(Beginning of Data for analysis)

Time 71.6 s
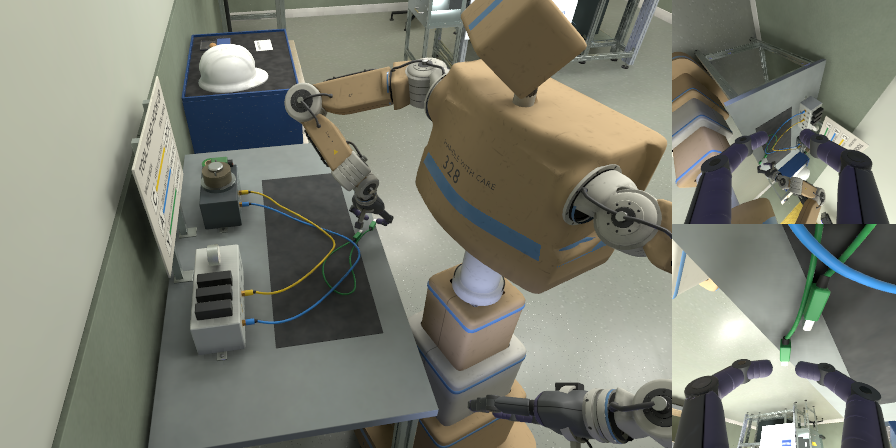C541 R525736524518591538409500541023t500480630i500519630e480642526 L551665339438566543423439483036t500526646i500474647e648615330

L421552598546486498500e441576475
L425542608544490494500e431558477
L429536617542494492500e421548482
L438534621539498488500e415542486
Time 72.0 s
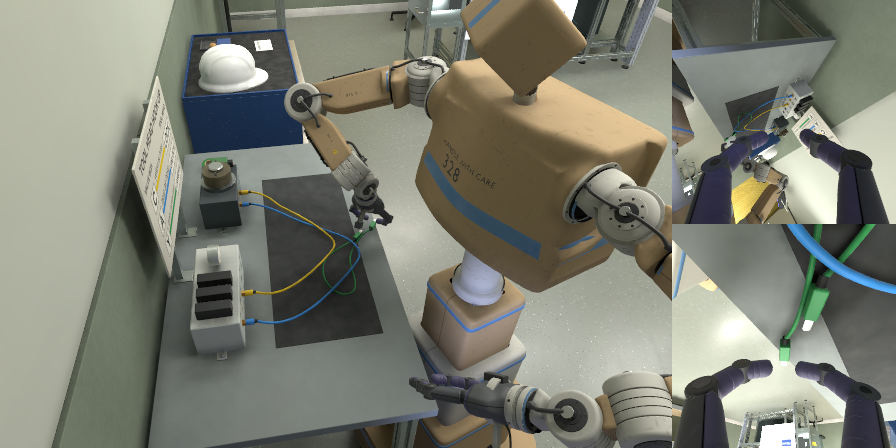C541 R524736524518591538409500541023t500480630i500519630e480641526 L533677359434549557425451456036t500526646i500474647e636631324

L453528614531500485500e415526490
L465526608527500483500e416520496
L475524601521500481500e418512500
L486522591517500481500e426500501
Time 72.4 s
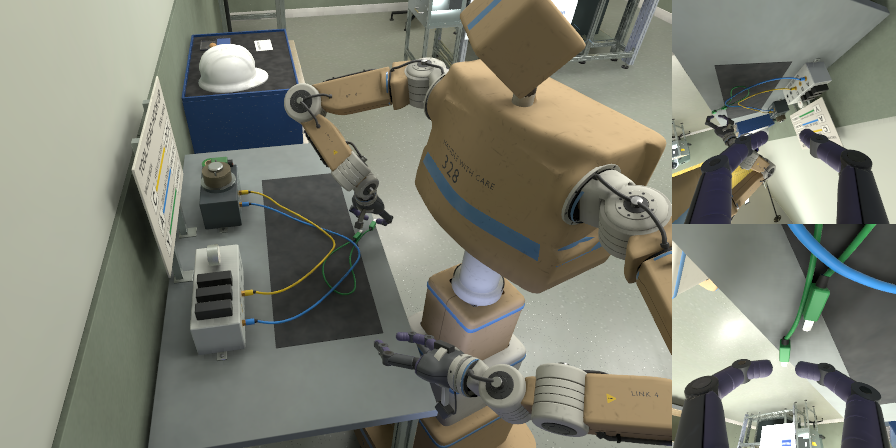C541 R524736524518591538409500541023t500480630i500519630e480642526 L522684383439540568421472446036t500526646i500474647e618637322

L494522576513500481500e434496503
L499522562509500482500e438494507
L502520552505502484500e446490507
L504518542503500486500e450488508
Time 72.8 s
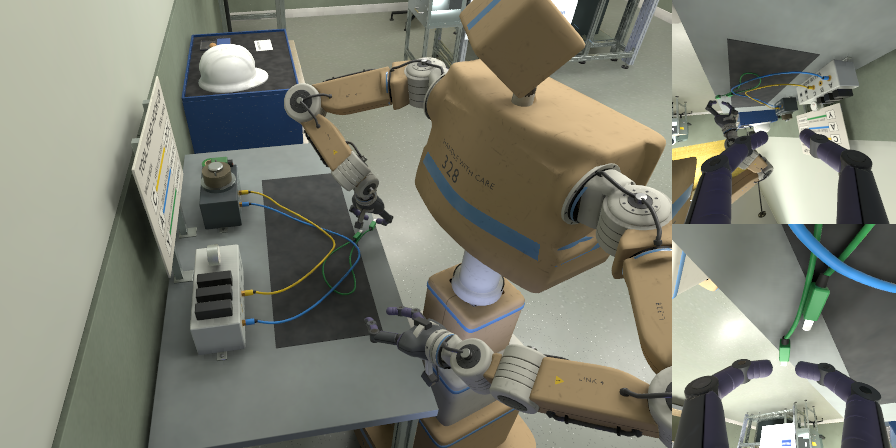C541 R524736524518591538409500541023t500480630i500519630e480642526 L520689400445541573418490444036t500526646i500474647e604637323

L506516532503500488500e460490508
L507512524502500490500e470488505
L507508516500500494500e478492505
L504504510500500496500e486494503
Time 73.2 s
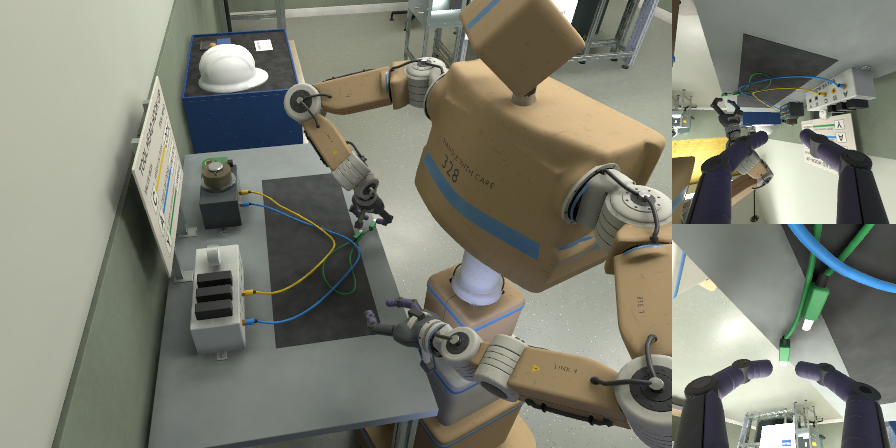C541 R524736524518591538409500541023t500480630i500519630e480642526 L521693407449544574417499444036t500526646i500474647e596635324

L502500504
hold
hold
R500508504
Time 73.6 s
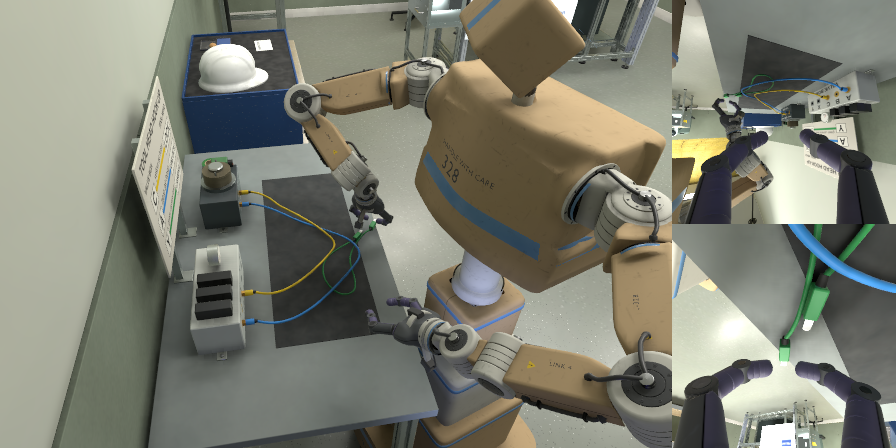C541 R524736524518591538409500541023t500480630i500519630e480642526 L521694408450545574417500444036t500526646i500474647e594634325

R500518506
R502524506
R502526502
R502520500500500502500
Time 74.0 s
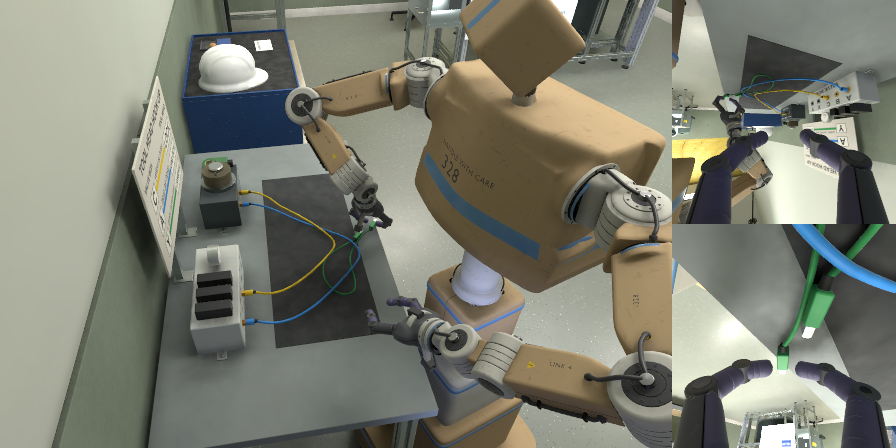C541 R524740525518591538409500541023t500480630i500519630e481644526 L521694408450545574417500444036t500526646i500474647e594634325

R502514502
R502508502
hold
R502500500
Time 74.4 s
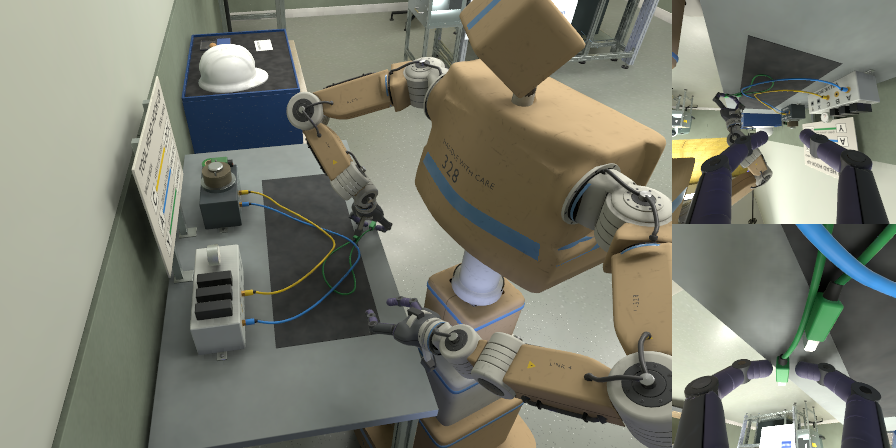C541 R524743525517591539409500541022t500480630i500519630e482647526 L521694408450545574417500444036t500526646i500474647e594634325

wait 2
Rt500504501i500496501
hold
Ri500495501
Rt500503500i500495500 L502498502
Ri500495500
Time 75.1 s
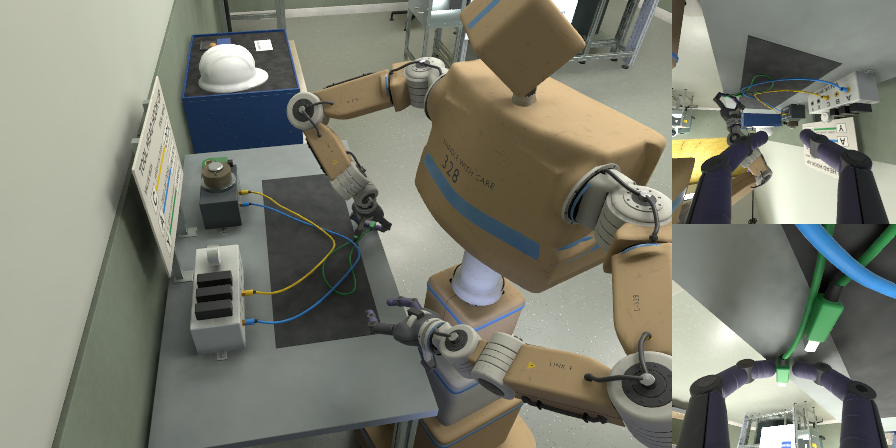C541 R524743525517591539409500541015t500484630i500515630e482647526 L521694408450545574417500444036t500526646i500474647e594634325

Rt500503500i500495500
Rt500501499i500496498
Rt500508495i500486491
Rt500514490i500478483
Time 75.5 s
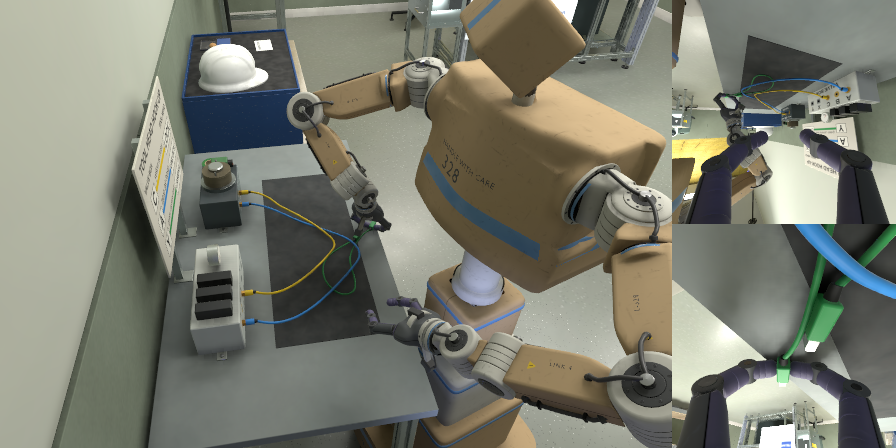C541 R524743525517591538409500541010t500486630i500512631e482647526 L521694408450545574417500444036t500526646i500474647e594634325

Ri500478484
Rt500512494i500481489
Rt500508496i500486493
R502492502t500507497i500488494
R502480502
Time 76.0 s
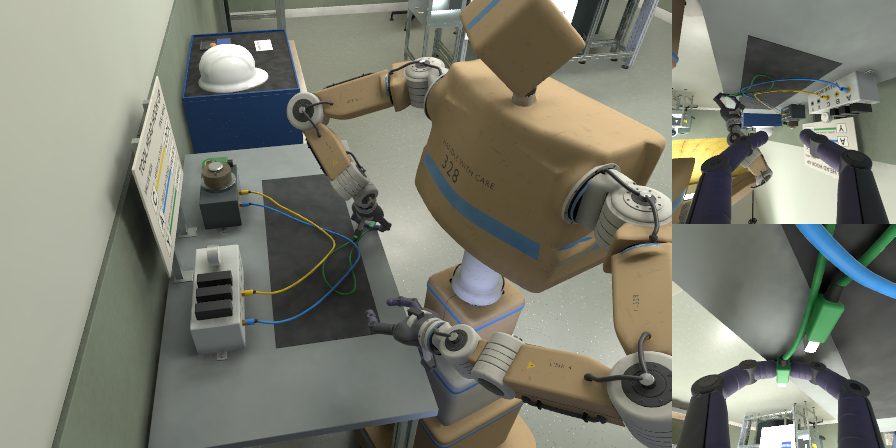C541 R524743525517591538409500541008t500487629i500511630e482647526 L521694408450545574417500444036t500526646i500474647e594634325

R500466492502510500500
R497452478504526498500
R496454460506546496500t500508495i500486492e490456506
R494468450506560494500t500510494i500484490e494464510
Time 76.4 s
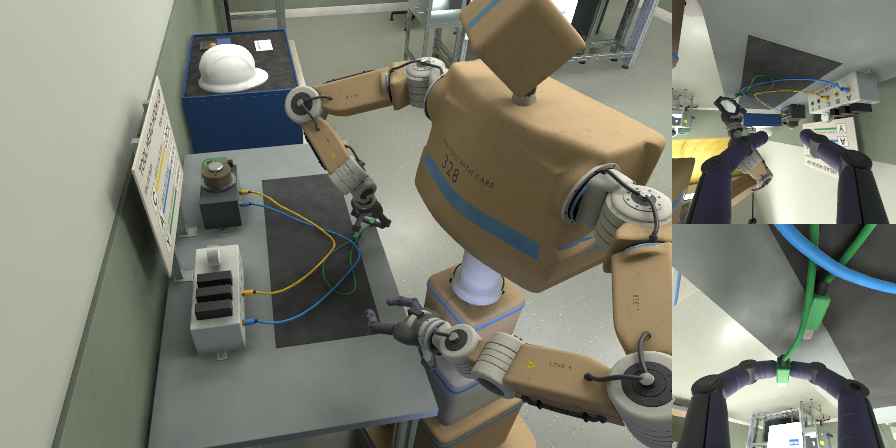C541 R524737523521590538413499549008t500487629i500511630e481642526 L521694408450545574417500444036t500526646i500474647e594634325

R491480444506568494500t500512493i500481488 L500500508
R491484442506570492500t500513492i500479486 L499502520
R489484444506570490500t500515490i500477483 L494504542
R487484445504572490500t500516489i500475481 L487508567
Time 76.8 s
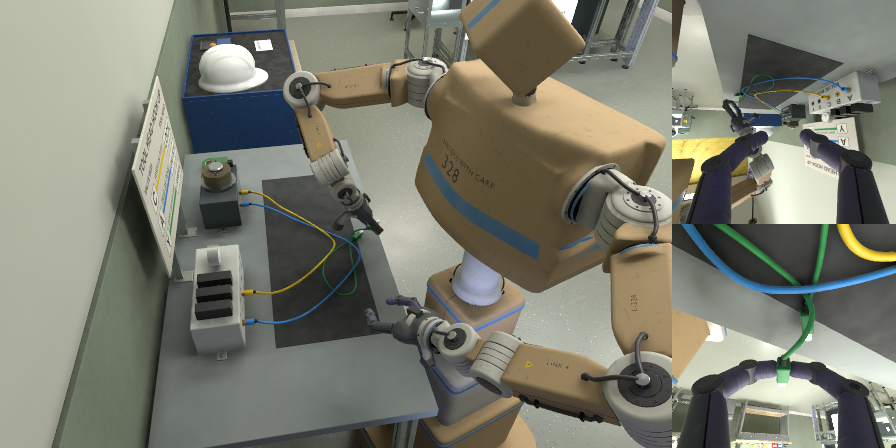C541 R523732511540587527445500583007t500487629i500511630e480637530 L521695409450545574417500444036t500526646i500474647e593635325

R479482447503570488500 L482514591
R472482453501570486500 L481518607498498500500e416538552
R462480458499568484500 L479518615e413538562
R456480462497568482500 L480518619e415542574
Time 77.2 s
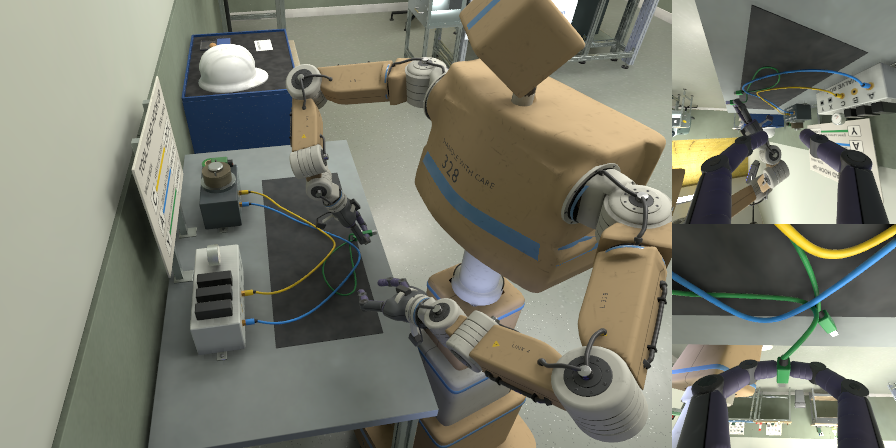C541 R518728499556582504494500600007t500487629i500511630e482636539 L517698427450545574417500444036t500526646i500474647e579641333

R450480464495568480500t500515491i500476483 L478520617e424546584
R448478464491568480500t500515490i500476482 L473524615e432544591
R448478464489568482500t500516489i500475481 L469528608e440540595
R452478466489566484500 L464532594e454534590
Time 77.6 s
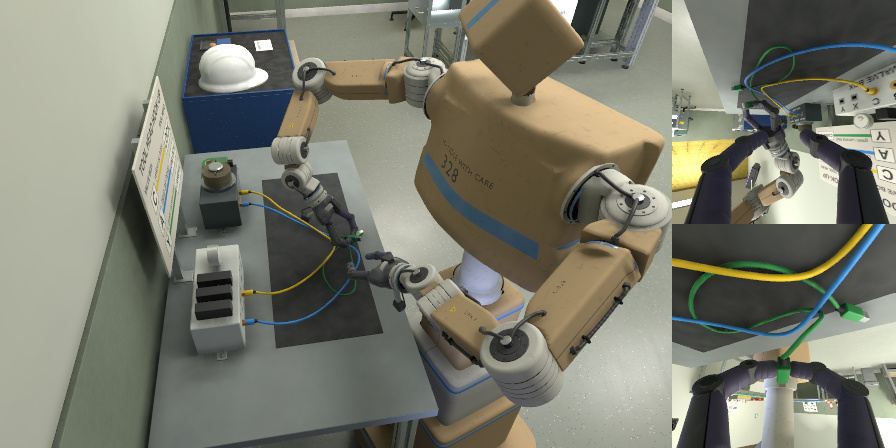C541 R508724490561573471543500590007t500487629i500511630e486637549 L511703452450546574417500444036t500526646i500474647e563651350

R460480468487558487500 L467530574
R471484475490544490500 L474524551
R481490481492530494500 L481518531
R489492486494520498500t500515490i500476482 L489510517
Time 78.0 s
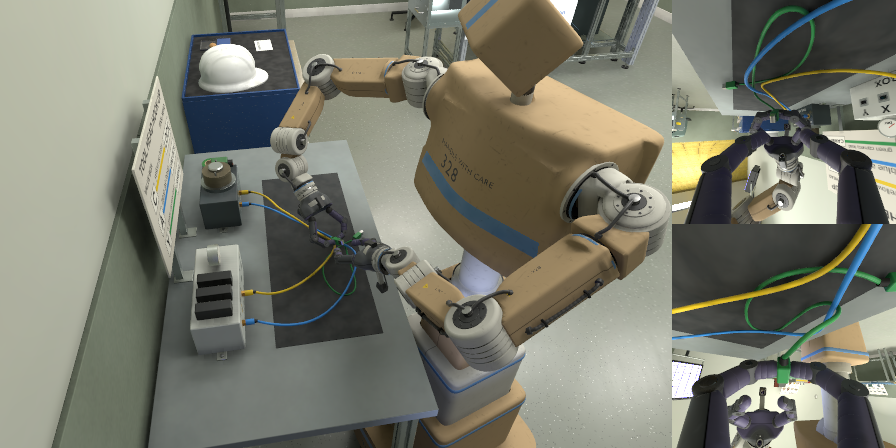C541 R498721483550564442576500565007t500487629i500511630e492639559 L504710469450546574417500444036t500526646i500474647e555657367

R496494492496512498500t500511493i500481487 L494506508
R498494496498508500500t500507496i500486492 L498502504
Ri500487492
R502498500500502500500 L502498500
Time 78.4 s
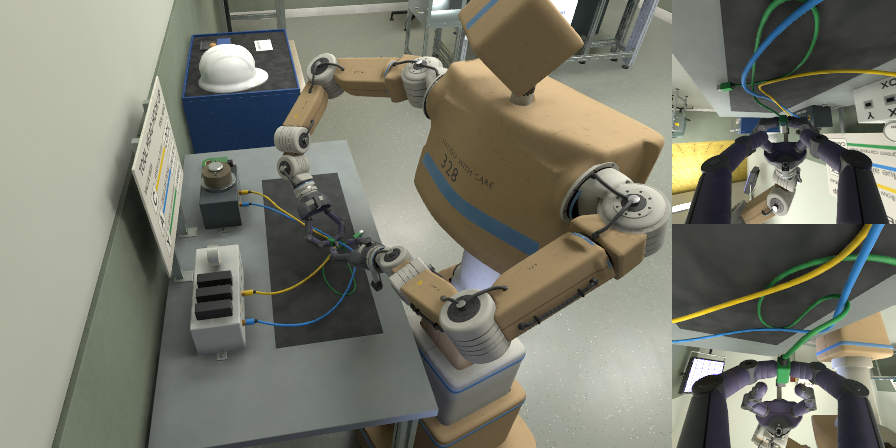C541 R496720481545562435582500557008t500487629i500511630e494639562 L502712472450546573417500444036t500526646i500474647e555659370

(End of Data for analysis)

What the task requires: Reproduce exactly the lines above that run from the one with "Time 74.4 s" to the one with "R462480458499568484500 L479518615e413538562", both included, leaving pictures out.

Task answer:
Time 74.4 s
C541 R524743525517591539409500541022t500480630i500519630e482647526 L521694408450545574417500444036t500526646i500474647e594634325

wait 2
Rt500504501i500496501
hold
Ri500495501
Rt500503500i500495500 L502498502
Ri500495500
Time 75.1 s
C541 R524743525517591539409500541015t500484630i500515630e482647526 L521694408450545574417500444036t500526646i500474647e594634325

Rt500503500i500495500
Rt500501499i500496498
Rt500508495i500486491
Rt500514490i500478483
Time 75.5 s
C541 R524743525517591538409500541010t500486630i500512631e482647526 L521694408450545574417500444036t500526646i500474647e594634325

Ri500478484
Rt500512494i500481489
Rt500508496i500486493
R502492502t500507497i500488494
R502480502
Time 76.0 s
C541 R524743525517591538409500541008t500487629i500511630e482647526 L521694408450545574417500444036t500526646i500474647e594634325

R500466492502510500500
R497452478504526498500
R496454460506546496500t500508495i500486492e490456506
R494468450506560494500t500510494i500484490e494464510
Time 76.4 s
C541 R524737523521590538413499549008t500487629i500511630e481642526 L521694408450545574417500444036t500526646i500474647e594634325

R491480444506568494500t500512493i500481488 L500500508
R491484442506570492500t500513492i500479486 L499502520
R489484444506570490500t500515490i500477483 L494504542
R487484445504572490500t500516489i500475481 L487508567
Time 76.8 s
C541 R523732511540587527445500583007t500487629i500511630e480637530 L521695409450545574417500444036t500526646i500474647e593635325

R479482447503570488500 L482514591
R472482453501570486500 L481518607498498500500e416538552
R462480458499568484500 L479518615e413538562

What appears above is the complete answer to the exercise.